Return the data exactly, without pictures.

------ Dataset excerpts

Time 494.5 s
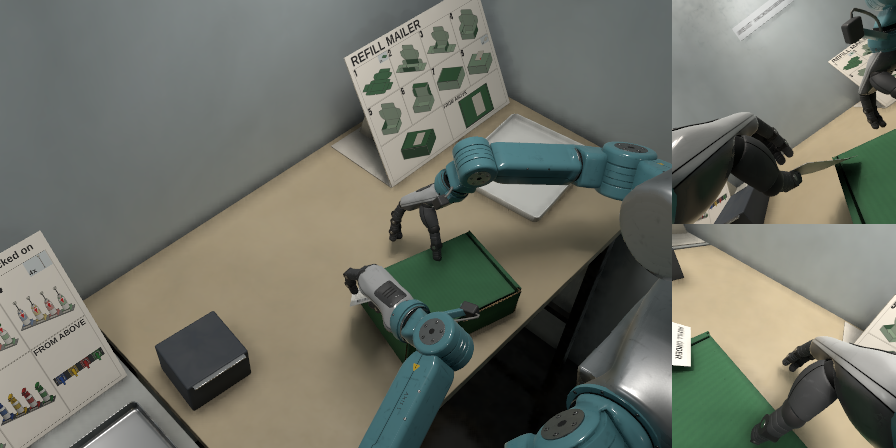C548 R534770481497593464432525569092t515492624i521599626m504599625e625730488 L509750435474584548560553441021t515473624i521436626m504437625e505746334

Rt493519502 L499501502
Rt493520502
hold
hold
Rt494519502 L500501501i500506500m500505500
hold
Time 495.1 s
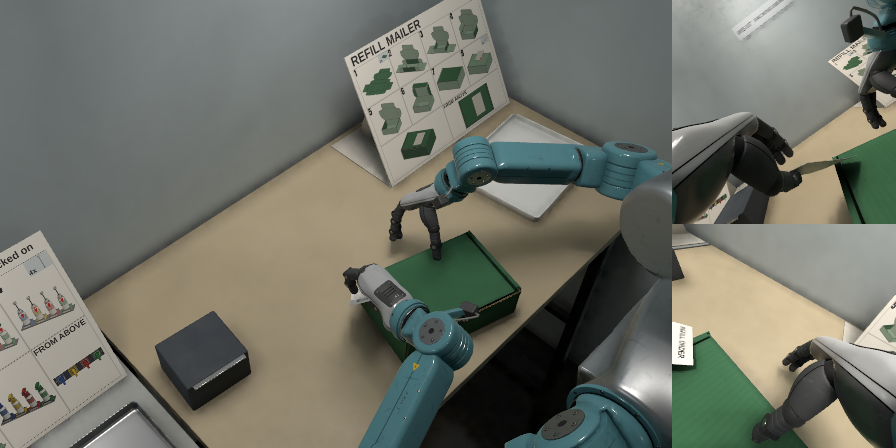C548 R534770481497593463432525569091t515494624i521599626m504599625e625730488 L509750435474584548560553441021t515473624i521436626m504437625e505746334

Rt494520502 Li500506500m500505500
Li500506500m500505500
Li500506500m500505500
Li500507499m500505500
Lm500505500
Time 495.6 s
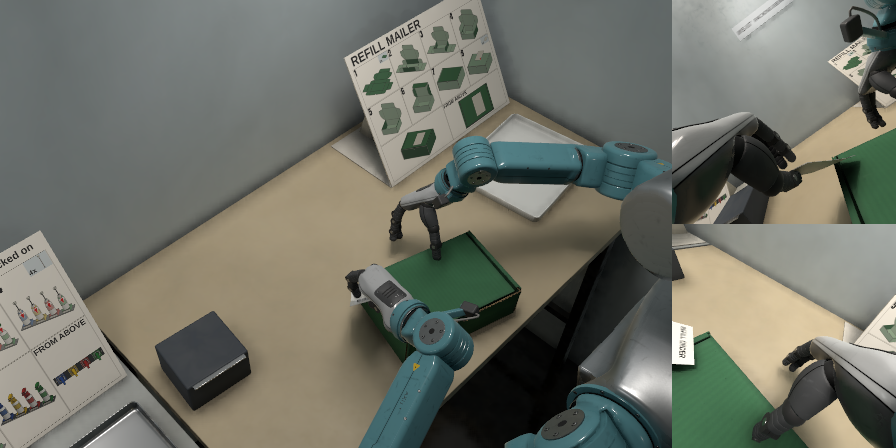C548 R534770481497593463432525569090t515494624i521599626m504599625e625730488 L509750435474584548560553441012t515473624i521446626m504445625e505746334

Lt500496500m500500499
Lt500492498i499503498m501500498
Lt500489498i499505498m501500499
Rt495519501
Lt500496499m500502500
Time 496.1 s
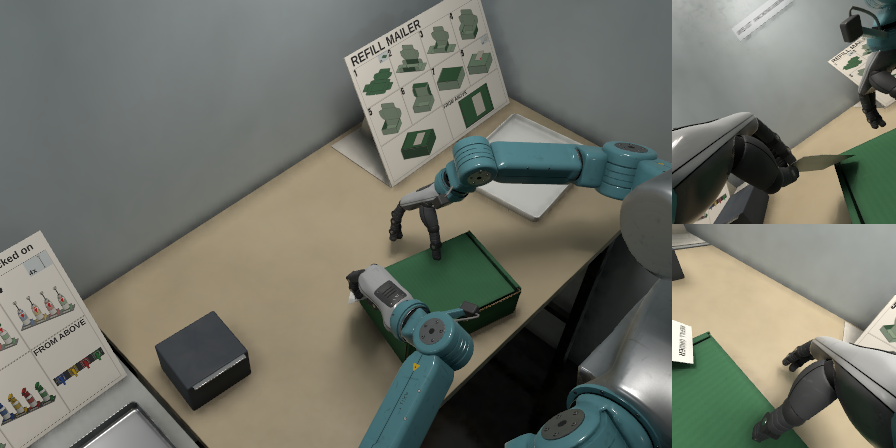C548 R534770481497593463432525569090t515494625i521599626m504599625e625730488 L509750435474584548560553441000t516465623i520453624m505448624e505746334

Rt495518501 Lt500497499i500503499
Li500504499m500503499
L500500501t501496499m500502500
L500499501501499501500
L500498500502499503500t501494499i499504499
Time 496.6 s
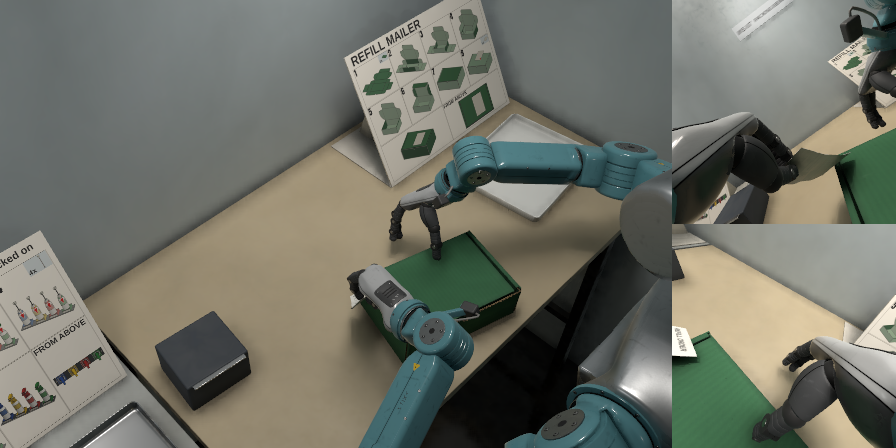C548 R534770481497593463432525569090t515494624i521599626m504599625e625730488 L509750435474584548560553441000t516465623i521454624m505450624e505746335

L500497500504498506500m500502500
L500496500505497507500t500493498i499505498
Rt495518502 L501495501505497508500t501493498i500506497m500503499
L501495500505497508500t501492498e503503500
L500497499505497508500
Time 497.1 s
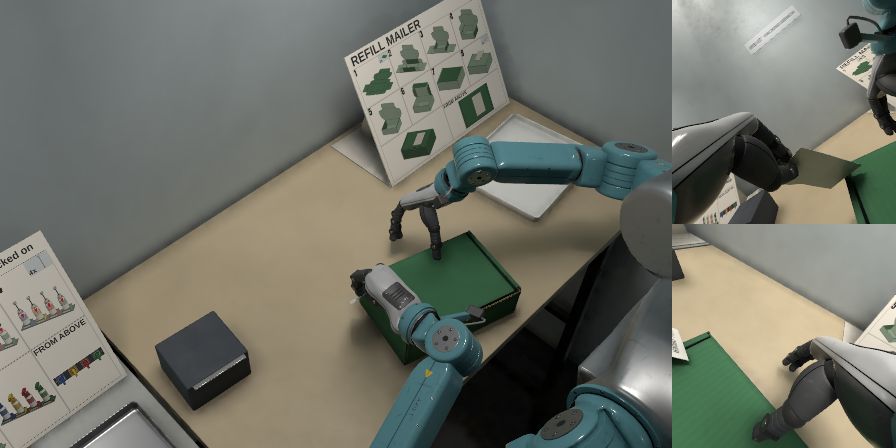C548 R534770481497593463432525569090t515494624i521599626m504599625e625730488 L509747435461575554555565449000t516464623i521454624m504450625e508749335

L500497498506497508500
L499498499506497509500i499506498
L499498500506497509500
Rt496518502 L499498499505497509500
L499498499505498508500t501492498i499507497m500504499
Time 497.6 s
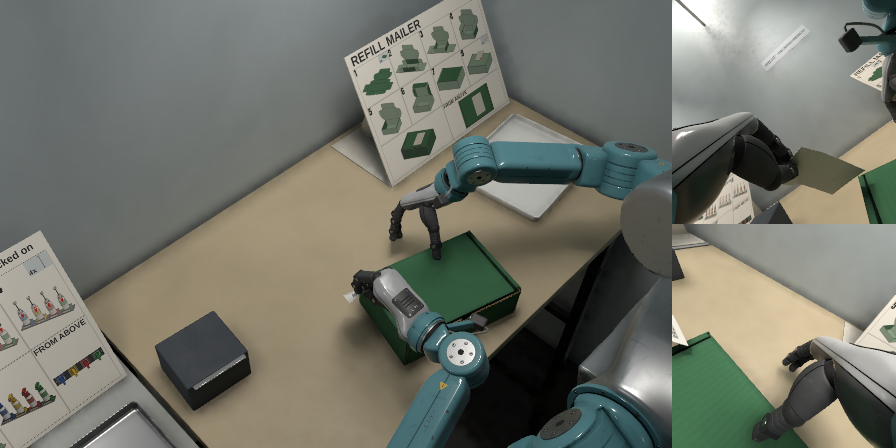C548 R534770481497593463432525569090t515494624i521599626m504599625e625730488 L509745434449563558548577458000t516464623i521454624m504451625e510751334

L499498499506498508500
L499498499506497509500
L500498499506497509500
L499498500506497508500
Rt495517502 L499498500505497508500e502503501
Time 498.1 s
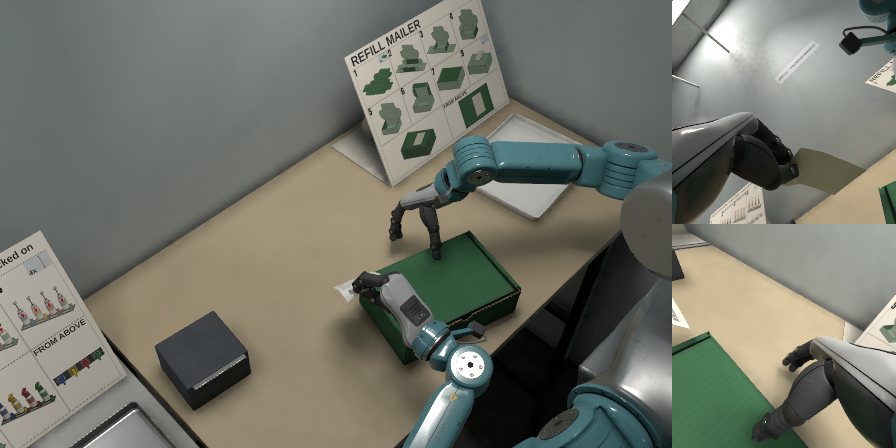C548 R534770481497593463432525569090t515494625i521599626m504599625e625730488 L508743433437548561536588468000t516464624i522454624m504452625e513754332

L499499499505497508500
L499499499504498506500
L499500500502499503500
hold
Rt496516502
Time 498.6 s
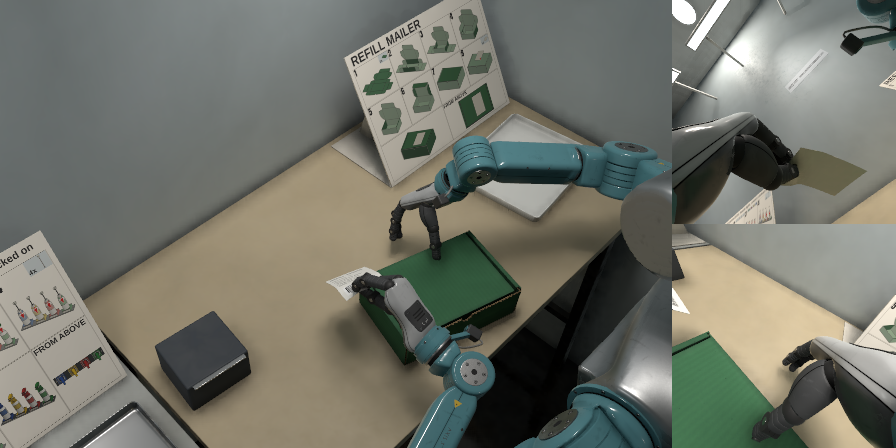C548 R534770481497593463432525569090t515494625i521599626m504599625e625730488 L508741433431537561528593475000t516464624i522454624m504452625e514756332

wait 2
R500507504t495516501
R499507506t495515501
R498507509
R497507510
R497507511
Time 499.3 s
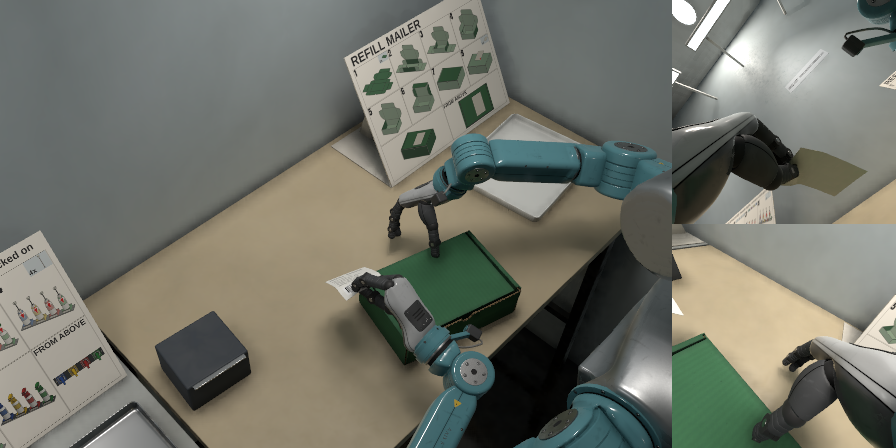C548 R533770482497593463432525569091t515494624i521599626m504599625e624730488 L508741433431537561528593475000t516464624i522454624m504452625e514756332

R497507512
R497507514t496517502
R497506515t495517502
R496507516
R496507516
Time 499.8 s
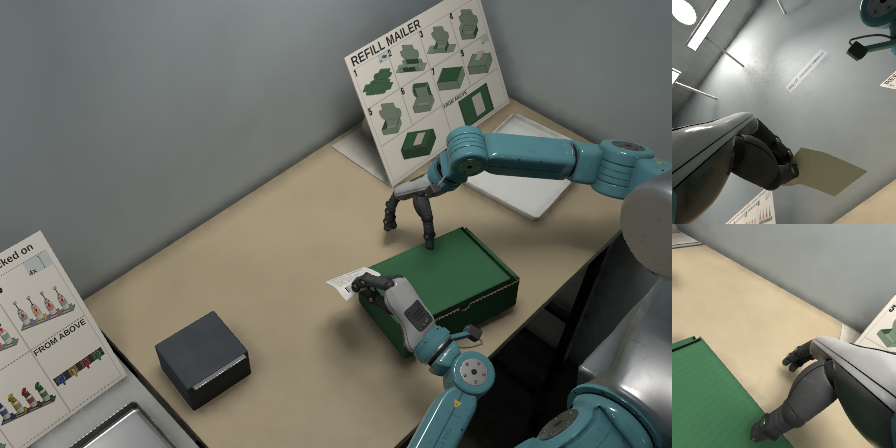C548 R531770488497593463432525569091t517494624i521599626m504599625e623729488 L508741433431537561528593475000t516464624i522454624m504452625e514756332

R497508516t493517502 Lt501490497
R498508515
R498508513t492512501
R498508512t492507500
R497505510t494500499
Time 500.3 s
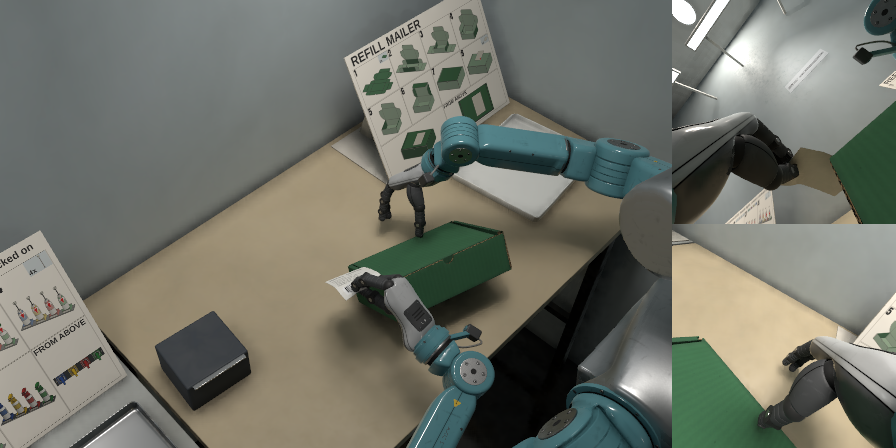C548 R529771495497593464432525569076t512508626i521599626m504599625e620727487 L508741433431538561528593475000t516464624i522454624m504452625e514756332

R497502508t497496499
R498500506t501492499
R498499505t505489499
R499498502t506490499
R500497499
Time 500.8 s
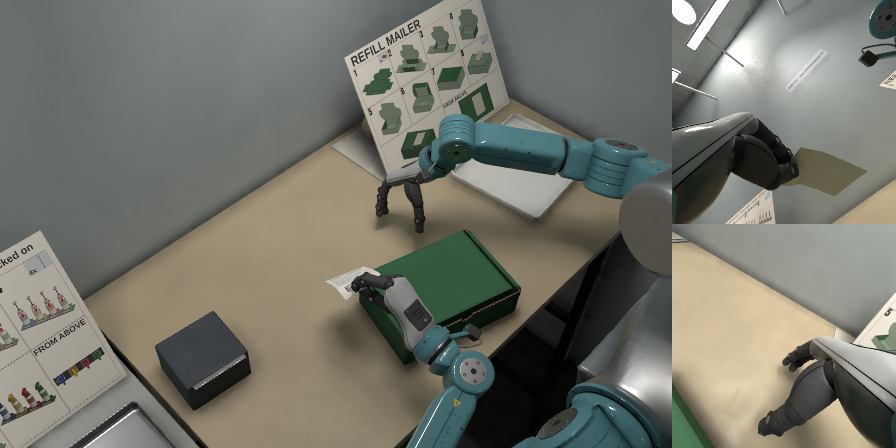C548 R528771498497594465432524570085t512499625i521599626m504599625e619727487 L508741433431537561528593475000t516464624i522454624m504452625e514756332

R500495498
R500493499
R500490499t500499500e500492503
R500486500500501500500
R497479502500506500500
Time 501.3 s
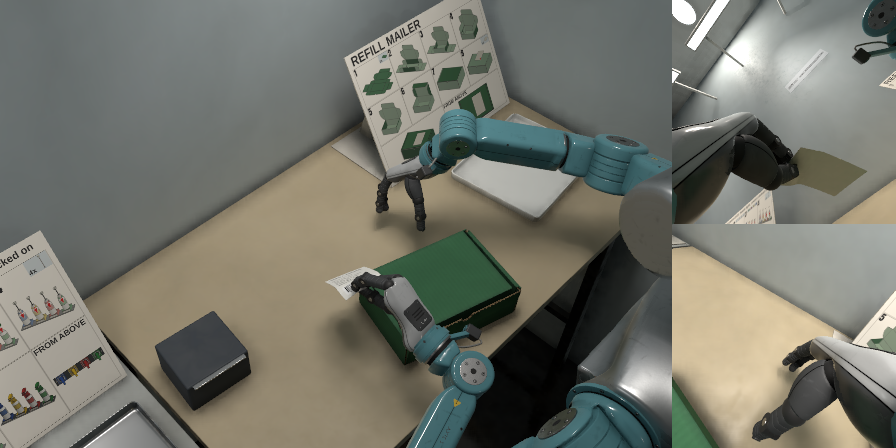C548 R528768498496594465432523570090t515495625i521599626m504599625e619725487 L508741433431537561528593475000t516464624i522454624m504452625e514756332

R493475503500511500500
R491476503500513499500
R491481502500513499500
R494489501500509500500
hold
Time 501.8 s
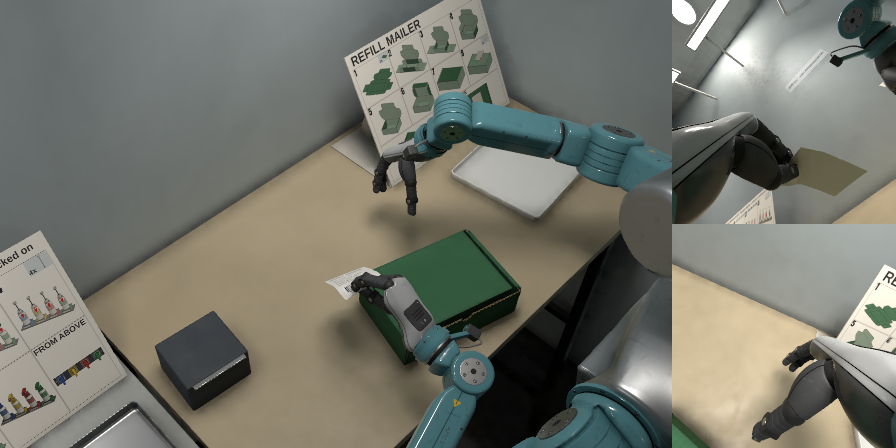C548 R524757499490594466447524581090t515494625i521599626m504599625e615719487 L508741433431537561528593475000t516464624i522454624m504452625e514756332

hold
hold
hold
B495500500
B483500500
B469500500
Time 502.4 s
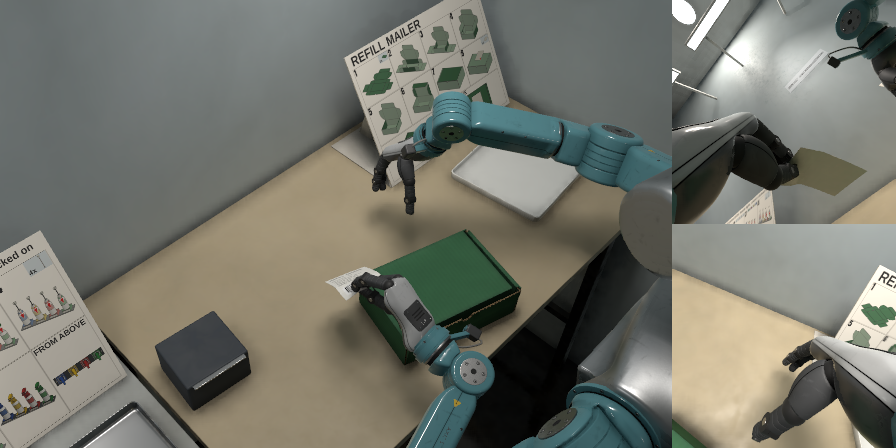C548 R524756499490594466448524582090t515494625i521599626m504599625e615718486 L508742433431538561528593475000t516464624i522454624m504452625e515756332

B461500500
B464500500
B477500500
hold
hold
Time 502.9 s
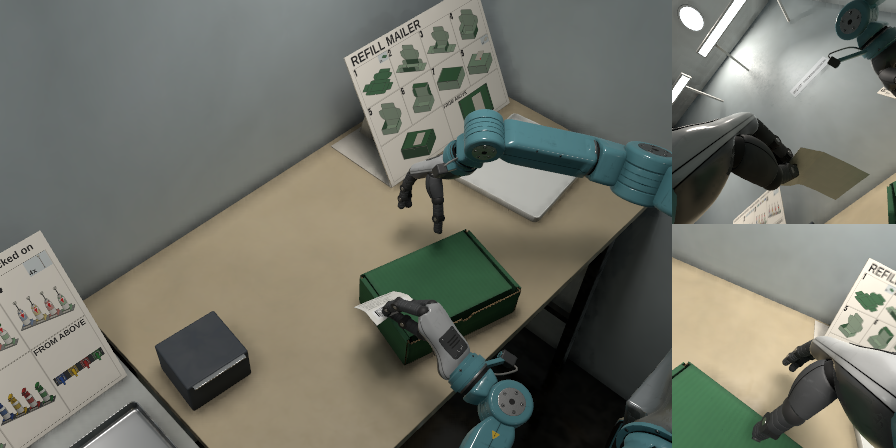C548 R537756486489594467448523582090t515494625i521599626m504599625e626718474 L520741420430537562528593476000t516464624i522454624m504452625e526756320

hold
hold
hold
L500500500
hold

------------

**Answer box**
Time 494.5 s
C548 R534770481497593464432525569092t515492624i521599626m504599625e625730488 L509750435474584548560553441021t515473624i521436626m504437625e505746334

Rt493519502 L499501502
Rt493520502
hold
hold
Rt494519502 L500501501i500506500m500505500
hold
Time 495.1 s
C548 R534770481497593463432525569091t515494624i521599626m504599625e625730488 L509750435474584548560553441021t515473624i521436626m504437625e505746334

Rt494520502 Li500506500m500505500
Li500506500m500505500
Li500506500m500505500
Li500507499m500505500
Lm500505500
Time 495.6 s
C548 R534770481497593463432525569090t515494624i521599626m504599625e625730488 L509750435474584548560553441012t515473624i521446626m504445625e505746334

Lt500496500m500500499
Lt500492498i499503498m501500498
Lt500489498i499505498m501500499
Rt495519501
Lt500496499m500502500
Time 496.1 s
C548 R534770481497593463432525569090t515494625i521599626m504599625e625730488 L509750435474584548560553441000t516465623i520453624m505448624e505746334

Rt495518501 Lt500497499i500503499
Li500504499m500503499
L500500501t501496499m500502500
L500499501501499501500
L500498500502499503500t501494499i499504499
Time 496.6 s
C548 R534770481497593463432525569090t515494624i521599626m504599625e625730488 L509750435474584548560553441000t516465623i521454624m505450624e505746335

L500497500504498506500m500502500
L500496500505497507500t500493498i499505498
Rt495518502 L501495501505497508500t501493498i500506497m500503499
L501495500505497508500t501492498e503503500
L500497499505497508500
Time 497.1 s
C548 R534770481497593463432525569090t515494624i521599626m504599625e625730488 L509747435461575554555565449000t516464623i521454624m504450625e508749335

L500497498506497508500
L499498499506497509500i499506498
L499498500506497509500
Rt496518502 L499498499505497509500
L499498499505498508500t501492498i499507497m500504499
Time 497.6 s
C548 R534770481497593463432525569090t515494624i521599626m504599625e625730488 L509745434449563558548577458000t516464623i521454624m504451625e510751334

L499498499506498508500
L499498499506497509500
L500498499506497509500
L499498500506497508500
Rt495517502 L499498500505497508500e502503501
Time 498.1 s
C548 R534770481497593463432525569090t515494625i521599626m504599625e625730488 L508743433437548561536588468000t516464624i522454624m504452625e513754332

L499499499505497508500
L499499499504498506500
L499500500502499503500
hold
Rt496516502
Time 498.6 s
C548 R534770481497593463432525569090t515494625i521599626m504599625e625730488 L508741433431537561528593475000t516464624i522454624m504452625e514756332

wait 2
R500507504t495516501
R499507506t495515501
R498507509
R497507510
R497507511
Time 499.3 s
C548 R533770482497593463432525569091t515494624i521599626m504599625e624730488 L508741433431537561528593475000t516464624i522454624m504452625e514756332

R497507512
R497507514t496517502
R497506515t495517502
R496507516
R496507516
Time 499.8 s
C548 R531770488497593463432525569091t517494624i521599626m504599625e623729488 L508741433431537561528593475000t516464624i522454624m504452625e514756332

R497508516t493517502 Lt501490497
R498508515
R498508513t492512501
R498508512t492507500
R497505510t494500499
Time 500.3 s
C548 R529771495497593464432525569076t512508626i521599626m504599625e620727487 L508741433431538561528593475000t516464624i522454624m504452625e514756332

R497502508t497496499
R498500506t501492499
R498499505t505489499
R499498502t506490499
R500497499
Time 500.8 s
C548 R528771498497594465432524570085t512499625i521599626m504599625e619727487 L508741433431537561528593475000t516464624i522454624m504452625e514756332

R500495498
R500493499
R500490499t500499500e500492503
R500486500500501500500
R497479502500506500500
Time 501.3 s
C548 R528768498496594465432523570090t515495625i521599626m504599625e619725487 L508741433431537561528593475000t516464624i522454624m504452625e514756332

R493475503500511500500
R491476503500513499500
R491481502500513499500
R494489501500509500500
hold
Time 501.8 s
C548 R524757499490594466447524581090t515494625i521599626m504599625e615719487 L508741433431537561528593475000t516464624i522454624m504452625e514756332

hold
hold
hold
B495500500
B483500500
B469500500
Time 502.4 s
C548 R524756499490594466448524582090t515494625i521599626m504599625e615718486 L508742433431538561528593475000t516464624i522454624m504452625e515756332

B461500500
B464500500
B477500500
hold
hold
Time 502.9 s
C548 R537756486489594467448523582090t515494625i521599626m504599625e626718474 L520741420430537562528593476000t516464624i522454624m504452625e526756320

hold
hold
hold
L500500500
hold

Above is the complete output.